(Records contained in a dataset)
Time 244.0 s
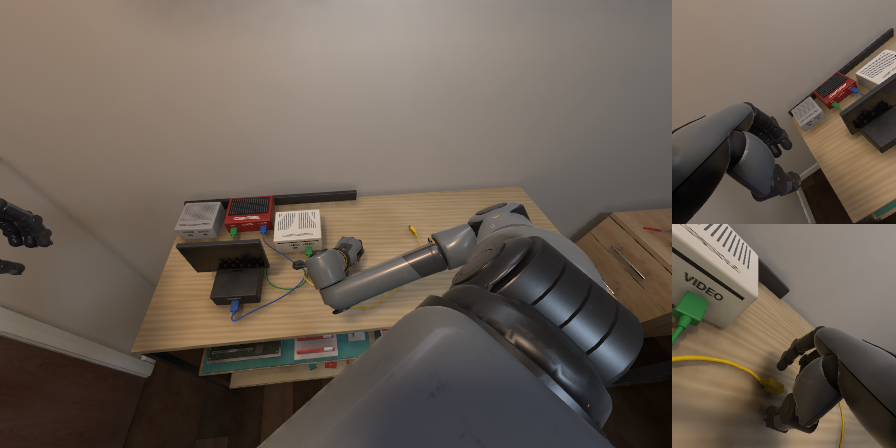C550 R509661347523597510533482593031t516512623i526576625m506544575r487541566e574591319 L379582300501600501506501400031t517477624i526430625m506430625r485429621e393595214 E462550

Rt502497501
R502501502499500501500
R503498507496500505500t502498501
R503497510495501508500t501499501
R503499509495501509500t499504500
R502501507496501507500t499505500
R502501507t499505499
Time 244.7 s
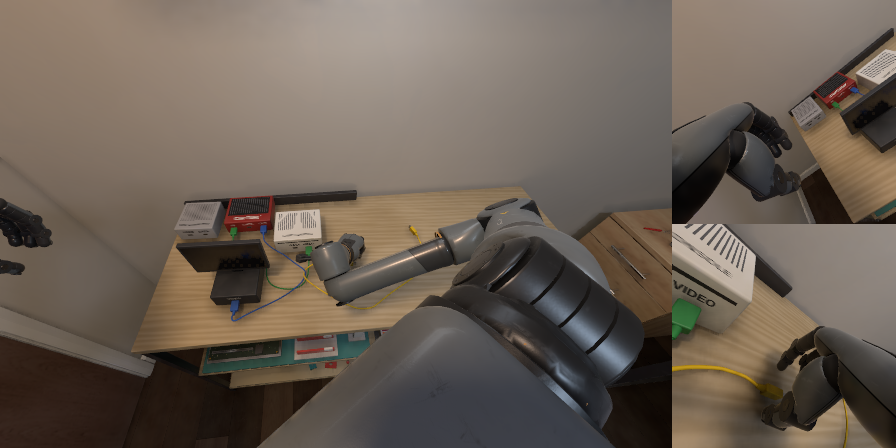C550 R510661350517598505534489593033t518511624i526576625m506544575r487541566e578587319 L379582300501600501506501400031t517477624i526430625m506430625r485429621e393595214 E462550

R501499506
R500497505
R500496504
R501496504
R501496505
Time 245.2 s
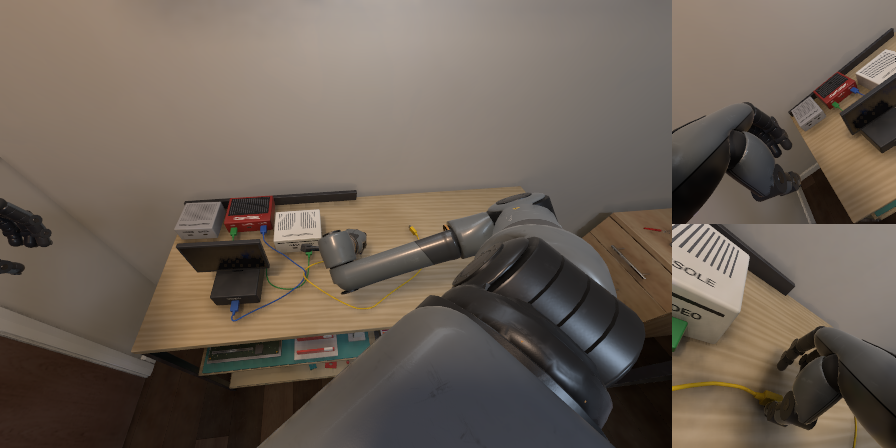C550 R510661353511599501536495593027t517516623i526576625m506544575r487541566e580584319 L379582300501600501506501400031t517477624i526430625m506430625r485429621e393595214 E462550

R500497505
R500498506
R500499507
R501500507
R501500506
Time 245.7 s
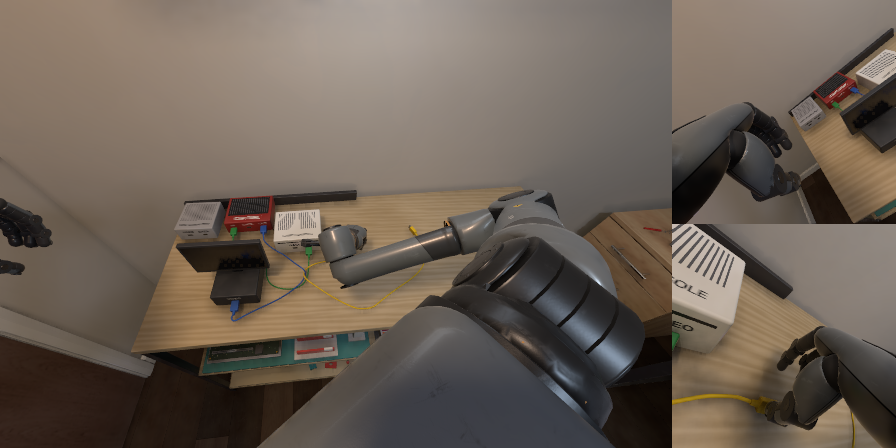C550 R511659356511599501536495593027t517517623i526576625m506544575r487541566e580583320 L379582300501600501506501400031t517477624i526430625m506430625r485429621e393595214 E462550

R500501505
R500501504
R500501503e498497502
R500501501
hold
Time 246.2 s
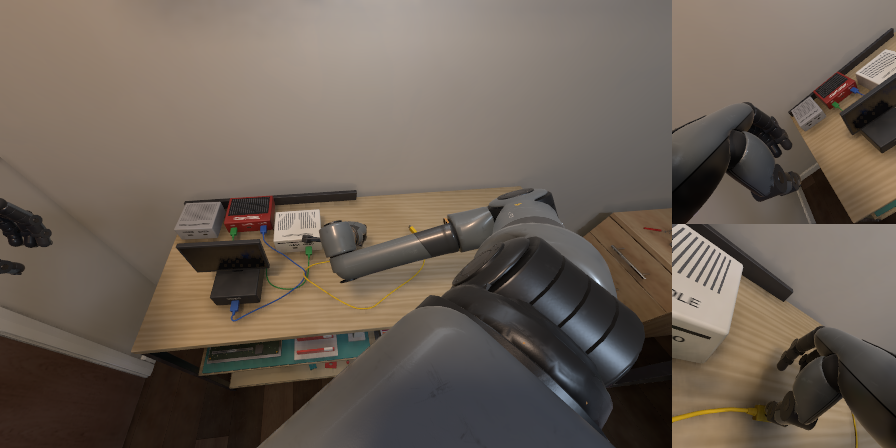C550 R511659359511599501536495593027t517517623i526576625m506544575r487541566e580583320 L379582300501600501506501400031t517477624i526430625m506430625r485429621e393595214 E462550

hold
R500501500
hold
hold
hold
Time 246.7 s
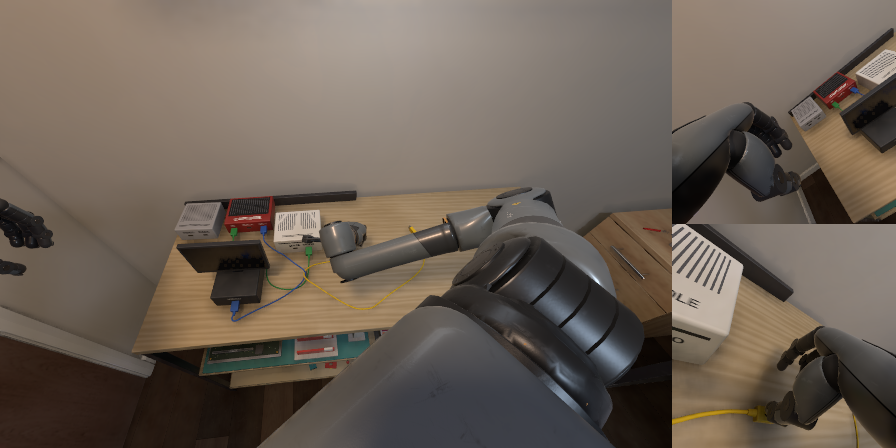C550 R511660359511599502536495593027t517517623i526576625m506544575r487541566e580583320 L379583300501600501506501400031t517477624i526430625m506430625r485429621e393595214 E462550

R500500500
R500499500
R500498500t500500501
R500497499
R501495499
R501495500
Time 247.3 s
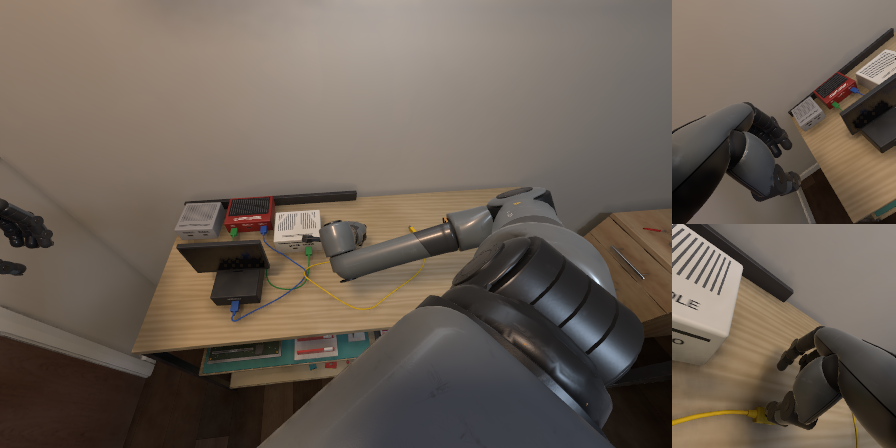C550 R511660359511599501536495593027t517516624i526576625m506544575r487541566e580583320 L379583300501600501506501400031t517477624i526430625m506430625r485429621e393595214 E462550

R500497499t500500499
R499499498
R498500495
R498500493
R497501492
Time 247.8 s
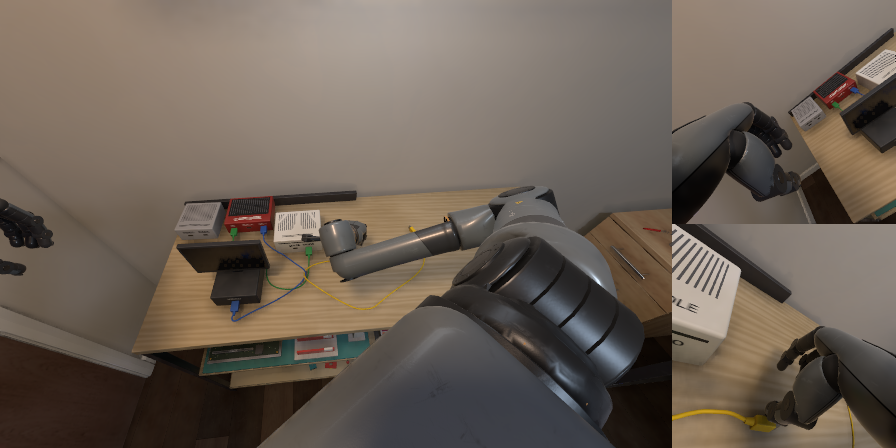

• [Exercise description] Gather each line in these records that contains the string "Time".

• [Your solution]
Time 244.0 s
Time 244.7 s
Time 245.2 s
Time 245.7 s
Time 246.2 s
Time 246.7 s
Time 247.3 s
Time 247.8 s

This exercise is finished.